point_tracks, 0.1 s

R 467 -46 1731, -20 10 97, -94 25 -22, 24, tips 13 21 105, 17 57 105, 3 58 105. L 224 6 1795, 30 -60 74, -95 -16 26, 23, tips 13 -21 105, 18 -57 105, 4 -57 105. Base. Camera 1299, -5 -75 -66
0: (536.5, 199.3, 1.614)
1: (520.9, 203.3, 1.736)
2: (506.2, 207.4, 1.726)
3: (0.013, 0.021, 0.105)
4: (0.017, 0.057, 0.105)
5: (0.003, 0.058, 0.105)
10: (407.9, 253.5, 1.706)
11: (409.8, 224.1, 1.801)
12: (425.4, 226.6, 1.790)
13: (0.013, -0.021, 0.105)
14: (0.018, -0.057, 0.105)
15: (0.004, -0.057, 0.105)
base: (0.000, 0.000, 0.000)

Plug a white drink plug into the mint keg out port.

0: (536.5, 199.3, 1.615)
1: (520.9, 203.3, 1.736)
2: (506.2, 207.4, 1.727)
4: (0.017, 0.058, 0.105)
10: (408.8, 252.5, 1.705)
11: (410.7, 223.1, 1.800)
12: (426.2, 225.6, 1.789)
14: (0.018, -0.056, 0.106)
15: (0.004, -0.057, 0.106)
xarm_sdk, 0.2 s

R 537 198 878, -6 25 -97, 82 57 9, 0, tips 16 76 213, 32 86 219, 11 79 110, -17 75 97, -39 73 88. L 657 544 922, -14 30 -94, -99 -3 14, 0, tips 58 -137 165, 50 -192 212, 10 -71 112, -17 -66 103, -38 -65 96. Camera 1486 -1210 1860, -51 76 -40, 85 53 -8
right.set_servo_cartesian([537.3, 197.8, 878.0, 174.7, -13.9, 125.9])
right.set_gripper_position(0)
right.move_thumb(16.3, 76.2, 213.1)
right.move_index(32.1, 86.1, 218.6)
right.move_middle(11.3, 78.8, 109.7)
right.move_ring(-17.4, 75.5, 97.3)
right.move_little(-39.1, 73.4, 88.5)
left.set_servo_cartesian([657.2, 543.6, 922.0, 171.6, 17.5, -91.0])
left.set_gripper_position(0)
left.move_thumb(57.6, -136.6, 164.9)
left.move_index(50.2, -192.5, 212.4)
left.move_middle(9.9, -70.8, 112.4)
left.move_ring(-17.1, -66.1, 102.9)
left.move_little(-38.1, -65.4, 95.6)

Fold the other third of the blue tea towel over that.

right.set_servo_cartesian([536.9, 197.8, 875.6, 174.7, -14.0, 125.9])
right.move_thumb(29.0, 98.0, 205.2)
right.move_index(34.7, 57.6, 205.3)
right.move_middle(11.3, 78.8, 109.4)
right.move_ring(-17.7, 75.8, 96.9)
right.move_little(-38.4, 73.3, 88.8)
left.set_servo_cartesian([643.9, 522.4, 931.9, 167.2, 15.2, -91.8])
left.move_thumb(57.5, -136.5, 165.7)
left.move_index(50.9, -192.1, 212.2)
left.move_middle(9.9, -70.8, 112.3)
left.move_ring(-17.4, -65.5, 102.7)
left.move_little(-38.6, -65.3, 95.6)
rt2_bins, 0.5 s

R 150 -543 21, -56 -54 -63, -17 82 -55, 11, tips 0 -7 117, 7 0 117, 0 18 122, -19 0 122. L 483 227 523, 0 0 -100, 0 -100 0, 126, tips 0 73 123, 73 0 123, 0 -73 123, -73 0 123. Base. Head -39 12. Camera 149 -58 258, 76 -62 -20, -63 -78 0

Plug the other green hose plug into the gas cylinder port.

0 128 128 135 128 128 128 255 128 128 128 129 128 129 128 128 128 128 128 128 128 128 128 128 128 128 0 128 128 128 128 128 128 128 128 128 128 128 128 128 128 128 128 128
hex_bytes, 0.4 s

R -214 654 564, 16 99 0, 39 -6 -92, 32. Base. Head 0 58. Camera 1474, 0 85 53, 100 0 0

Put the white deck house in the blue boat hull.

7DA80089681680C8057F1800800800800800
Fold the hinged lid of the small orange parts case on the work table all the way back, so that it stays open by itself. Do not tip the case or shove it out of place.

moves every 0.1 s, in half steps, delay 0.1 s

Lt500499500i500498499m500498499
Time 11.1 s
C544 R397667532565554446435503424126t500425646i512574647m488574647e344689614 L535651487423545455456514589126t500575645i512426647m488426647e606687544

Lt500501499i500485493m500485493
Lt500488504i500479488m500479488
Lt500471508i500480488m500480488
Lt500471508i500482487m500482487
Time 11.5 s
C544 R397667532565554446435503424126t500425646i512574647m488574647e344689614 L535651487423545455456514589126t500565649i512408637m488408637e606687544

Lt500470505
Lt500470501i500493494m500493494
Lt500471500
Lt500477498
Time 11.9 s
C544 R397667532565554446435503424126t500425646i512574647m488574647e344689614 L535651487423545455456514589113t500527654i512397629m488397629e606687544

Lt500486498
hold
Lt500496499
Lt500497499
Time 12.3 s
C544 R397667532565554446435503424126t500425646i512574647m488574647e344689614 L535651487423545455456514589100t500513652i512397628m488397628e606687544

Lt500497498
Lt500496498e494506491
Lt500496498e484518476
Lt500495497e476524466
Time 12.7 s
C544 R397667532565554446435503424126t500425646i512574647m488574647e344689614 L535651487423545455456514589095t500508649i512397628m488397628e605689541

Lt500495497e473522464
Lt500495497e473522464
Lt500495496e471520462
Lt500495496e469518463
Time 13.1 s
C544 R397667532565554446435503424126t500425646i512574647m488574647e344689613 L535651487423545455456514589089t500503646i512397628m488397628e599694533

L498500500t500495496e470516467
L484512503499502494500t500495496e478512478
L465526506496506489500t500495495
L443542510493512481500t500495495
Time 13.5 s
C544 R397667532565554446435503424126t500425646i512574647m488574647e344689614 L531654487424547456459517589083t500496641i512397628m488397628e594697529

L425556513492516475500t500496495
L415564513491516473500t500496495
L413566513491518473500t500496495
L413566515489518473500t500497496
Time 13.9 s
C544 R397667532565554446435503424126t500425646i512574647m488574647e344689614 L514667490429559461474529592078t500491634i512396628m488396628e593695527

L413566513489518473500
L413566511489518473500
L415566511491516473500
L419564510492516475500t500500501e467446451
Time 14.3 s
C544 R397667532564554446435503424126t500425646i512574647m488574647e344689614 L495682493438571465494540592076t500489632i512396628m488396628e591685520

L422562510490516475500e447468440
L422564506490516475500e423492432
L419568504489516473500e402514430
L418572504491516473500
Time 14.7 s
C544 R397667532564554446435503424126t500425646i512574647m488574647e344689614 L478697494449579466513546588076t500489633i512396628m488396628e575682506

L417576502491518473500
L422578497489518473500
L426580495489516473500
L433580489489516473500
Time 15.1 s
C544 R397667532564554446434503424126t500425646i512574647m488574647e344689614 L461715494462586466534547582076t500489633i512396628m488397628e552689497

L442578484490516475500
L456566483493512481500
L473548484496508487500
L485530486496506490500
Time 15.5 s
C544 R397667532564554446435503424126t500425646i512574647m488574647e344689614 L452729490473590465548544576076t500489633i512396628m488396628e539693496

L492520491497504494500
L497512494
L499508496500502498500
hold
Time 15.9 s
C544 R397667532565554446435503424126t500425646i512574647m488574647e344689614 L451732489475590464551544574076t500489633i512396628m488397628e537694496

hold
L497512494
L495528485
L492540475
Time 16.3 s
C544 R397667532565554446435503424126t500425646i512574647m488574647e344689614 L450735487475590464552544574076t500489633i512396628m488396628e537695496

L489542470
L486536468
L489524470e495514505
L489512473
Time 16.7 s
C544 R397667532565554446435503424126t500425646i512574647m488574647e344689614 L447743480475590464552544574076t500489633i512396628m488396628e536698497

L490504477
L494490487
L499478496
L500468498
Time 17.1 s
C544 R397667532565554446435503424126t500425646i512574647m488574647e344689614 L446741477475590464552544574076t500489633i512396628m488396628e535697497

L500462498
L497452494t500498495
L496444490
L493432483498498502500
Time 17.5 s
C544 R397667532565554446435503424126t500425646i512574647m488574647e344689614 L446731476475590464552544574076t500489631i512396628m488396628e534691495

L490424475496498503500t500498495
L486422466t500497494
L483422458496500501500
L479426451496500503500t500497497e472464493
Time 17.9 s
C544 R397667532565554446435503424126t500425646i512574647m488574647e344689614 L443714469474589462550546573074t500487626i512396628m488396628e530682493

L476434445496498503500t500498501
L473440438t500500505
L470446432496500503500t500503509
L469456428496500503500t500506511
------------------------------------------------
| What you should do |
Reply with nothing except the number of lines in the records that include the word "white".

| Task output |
2